The Rise of American Democracy: Jefferson to Lincoln by Sean Wilentz (W.W. Norton & Company, 969 pages, $35.00)
During the early 20th century, “Progressive historians” interpreted the American past as an epic struggle to perfect a democratic republic for the common people. Adopting the great American taste for moral melodrama, they cast Thomas Jefferson and Andrew Jackson as heroic democrats pitted against the elitist defenders of privileged wealth: Federalists and Whigs. Progressive history served the politics of the Progressive Era: the construction of an activist and reformist state pitched against entrenched business interests.
Celebrating Jefferson, Jackson, and American democracy was easy so long as historians defined “the people” in 19th-century terms as white men. Like their more conservative competitors, the Progressive historians regarded women as politically irrelevant, Indians as doomed primitives, and black slaves as exceptions in a national story of democratic progress. Although women, Indians, and blacks added up to the majority of the American people, they mattered less than the expanded political rights of common white men to the Progressive story.

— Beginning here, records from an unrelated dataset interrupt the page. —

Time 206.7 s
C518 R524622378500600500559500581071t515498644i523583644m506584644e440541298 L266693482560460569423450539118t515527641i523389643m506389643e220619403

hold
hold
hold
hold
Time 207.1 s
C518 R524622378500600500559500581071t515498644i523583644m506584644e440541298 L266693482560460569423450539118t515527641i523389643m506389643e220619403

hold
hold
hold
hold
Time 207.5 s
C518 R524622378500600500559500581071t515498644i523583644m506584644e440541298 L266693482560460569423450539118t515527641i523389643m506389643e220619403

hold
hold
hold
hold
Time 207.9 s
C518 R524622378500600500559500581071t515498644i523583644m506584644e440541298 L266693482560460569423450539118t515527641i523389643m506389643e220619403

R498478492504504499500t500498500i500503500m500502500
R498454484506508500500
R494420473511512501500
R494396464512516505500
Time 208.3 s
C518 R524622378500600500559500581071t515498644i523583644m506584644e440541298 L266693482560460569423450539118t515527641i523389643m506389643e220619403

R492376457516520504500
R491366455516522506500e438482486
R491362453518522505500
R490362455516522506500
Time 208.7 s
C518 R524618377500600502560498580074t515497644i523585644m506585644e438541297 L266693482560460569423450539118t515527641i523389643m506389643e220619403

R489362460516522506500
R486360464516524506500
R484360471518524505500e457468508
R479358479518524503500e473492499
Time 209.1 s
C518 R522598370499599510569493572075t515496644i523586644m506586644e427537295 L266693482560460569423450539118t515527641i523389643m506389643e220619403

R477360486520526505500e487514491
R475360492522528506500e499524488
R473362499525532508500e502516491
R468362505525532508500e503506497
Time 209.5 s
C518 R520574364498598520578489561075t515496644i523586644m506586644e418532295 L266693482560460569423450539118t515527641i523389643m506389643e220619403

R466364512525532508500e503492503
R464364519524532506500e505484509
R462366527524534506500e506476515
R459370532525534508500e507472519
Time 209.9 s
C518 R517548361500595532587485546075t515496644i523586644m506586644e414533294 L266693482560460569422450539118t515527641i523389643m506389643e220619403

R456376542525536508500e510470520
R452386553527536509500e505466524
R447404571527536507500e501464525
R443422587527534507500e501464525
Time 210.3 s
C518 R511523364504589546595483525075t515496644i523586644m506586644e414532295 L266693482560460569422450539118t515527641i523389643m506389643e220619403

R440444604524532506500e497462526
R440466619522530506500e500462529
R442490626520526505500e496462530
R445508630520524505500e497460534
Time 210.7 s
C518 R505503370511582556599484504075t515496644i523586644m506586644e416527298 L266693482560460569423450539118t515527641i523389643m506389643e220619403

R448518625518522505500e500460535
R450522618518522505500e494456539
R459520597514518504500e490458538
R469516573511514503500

During the 20th century, political struggle belatedly produced a truer democracy as women gained the right to vote and blacks claimed civil rights. At century's end, that broadening of the political nation rendered a new generation of historians, the “Neo-Progressives,” uncomfortable with the older, narrower equation of democracy with opportunity only for white men. Wealthy gentlemen like Jefferson and Jackson also suffered from the new preference for social and cultural history, which insisted that a truly democratic history would focus on common people. Jefferson's and Jackson's roles as slaveholders and Indian despoilers moved into the foreground, casting a shadow on their political victories for common white men.
In general, historians described 19th-century America as a white man's republic, a “Herrenvolk democracy.” It was no mere coincidence that most white men gained the right to vote at the same time that states and the nation escalated the dispossession of Indians and filled the conquest with new farms and plantations worked by enslaved Africans. For most of those triumphant whites aspired to exploit the land and labor of those who could be denied rights on a racial basis.
This interpretive shift has led many Neo-Progressive scholars to rehabilitate northern Federalists and Whigs as relatively sympathetic to the plight of slaves, Indians, and white women. They supported Indians' persistence provided that the Indians embraced private property and the Christian faith. In contrast, Democrats eagerly pushed Indians west to obtain all of their lands east of the Mississippi for white settlers. The elite paternalism of the Federalists and Whigs emphasized class over race, which justified denying the vote to poor whites while preserving it for those few free blacks who owned a farm.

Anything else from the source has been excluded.